試合は初回ベイのセカンドとライトがお見合いしてポテンヒットとしてしまったのを機に、Gが3得点。これが最後まで響く展開。G先発はエース菅野。

ベイの筒香はあの若さで独特のオーラを持っている。好きな選手の一人である。野武士のような風貌で結果を残す選手はなかなかカッコいいぞ。

観客席を活写。その間ビールを何杯飲んだだろうか。しかし球場のビールってどこもなんであんなに高いのだろうか。Ayakaの若くて上品なおばあちゃんから、皆に大量のハイボールをごちそうになったりして。ごちそうさま。



ラッキーセブンでの風船飛ばしは阪神のお家芸と思われがちだが、もともとはカープが発祥なんである。今や全国レベルになった。ここハマスタでも例外ではない。
使用前、ぱんぱん。誤解しないでいただきたい。

使用後、しょんぼり。誤解しないでいただきたい。

興味はないけれどなんとなくチアガールを撮ってみた。筆者目が悪いので遠くからでは顔がほとんど判別出来ないけれど、大勢の中で一番笑顔がはじけている子にピントを当ててみたら、めっちゃ可愛い子だった。視力は衰えてもオトコの第六感はいまだ健在か。それにしても本当に素敵な子だった。オトコなら街ですれ違ったら二度見するに違いない。
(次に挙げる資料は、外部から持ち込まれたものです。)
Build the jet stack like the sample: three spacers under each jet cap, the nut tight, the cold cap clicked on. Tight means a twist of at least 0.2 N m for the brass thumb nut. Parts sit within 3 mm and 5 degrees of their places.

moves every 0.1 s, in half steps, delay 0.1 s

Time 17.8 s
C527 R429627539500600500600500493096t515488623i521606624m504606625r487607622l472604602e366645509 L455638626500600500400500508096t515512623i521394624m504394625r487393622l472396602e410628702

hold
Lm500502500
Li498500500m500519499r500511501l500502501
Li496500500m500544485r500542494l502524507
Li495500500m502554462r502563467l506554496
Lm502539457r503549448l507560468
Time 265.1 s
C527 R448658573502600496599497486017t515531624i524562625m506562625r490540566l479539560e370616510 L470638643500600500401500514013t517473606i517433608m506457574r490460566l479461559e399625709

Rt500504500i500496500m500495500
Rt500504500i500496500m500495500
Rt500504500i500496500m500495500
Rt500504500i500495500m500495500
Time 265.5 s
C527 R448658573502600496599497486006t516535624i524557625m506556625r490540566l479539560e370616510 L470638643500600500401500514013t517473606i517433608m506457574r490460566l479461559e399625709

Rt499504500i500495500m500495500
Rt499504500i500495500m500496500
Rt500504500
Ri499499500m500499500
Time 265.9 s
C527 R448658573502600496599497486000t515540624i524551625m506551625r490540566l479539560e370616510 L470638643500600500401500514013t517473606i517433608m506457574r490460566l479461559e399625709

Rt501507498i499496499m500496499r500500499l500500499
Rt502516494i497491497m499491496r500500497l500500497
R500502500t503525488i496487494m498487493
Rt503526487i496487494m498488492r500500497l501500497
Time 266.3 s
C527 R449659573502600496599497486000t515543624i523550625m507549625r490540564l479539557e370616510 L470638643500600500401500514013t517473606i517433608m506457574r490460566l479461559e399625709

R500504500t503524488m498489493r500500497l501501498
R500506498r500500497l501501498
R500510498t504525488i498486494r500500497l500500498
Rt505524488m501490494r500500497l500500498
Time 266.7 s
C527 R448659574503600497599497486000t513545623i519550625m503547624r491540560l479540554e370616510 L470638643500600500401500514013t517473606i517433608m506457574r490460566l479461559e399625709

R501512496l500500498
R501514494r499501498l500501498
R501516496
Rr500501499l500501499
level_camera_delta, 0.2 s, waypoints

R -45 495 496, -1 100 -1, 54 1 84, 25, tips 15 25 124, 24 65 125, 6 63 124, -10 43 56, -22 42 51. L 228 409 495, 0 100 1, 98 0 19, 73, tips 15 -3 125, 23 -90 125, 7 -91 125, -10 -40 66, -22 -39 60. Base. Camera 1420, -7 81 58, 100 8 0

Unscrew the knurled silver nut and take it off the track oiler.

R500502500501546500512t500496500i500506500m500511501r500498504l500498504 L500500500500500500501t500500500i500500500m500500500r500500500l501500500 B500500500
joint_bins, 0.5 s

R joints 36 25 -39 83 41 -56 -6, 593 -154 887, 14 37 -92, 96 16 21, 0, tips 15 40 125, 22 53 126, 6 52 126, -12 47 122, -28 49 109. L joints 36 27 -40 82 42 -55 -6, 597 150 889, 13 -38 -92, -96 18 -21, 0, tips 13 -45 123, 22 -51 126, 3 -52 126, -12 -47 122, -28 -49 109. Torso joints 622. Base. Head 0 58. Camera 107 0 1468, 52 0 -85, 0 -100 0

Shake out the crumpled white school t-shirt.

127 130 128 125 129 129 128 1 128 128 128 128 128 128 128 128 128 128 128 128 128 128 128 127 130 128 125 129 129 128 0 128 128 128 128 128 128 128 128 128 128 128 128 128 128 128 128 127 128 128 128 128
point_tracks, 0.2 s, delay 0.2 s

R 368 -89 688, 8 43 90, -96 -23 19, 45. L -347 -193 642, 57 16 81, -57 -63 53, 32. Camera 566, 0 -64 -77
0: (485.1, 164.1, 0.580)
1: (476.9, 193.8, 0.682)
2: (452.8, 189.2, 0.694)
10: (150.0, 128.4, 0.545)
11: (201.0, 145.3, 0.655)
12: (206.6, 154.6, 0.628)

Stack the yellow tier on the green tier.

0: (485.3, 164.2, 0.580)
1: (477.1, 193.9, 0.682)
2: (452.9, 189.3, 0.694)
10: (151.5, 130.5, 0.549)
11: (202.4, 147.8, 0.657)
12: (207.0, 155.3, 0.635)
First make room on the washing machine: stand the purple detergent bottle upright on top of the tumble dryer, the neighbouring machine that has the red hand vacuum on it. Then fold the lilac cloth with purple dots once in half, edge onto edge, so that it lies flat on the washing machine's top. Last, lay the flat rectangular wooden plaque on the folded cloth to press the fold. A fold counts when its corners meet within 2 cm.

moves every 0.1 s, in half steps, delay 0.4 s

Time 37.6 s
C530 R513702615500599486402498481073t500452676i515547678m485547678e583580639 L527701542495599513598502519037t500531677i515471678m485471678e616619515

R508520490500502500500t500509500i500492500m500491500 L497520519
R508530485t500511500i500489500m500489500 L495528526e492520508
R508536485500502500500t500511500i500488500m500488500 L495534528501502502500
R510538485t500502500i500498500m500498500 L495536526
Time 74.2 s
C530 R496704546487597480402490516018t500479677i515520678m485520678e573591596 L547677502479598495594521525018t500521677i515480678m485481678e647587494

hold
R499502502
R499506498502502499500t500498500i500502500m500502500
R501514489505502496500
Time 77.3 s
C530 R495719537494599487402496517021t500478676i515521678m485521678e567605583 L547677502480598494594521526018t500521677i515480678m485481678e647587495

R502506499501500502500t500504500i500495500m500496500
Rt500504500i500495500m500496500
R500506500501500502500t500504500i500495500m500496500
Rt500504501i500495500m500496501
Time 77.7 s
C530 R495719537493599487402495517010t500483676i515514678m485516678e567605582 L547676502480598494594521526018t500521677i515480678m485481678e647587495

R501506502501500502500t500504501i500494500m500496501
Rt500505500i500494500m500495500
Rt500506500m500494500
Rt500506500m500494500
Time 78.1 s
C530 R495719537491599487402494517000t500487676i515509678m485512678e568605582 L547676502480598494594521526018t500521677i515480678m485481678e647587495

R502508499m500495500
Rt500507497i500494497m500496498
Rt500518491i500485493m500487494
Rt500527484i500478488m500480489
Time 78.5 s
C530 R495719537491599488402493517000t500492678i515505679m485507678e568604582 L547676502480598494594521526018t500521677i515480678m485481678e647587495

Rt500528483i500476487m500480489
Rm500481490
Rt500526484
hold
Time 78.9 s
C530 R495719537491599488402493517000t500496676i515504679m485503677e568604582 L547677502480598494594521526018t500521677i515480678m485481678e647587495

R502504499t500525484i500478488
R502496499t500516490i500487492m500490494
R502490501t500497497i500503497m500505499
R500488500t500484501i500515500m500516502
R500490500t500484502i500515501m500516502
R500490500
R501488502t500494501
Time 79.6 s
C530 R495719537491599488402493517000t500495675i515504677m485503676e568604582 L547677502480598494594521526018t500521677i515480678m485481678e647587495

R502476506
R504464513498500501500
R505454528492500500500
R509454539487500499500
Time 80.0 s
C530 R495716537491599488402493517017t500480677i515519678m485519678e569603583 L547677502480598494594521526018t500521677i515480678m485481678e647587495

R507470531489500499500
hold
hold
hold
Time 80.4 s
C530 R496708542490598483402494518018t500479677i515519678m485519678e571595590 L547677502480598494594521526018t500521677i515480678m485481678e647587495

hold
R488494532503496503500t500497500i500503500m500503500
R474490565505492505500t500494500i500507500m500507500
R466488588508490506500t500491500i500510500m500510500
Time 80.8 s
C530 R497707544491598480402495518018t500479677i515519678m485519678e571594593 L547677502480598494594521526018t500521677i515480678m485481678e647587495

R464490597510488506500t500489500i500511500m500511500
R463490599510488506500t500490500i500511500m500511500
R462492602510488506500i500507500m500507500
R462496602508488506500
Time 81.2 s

さて最終9回裏、ベイが3:0からなんとか1得点した時はこの日一番の大盛り上がりだったが、そのまま試合終了。どちらのファンでもなく純粋な野球ファンとしては、投手戦なのか貧打戦なのか、消化不良で決して面白いゲームではなかったけれど、メインはQのAyakaだったから達成感はあった。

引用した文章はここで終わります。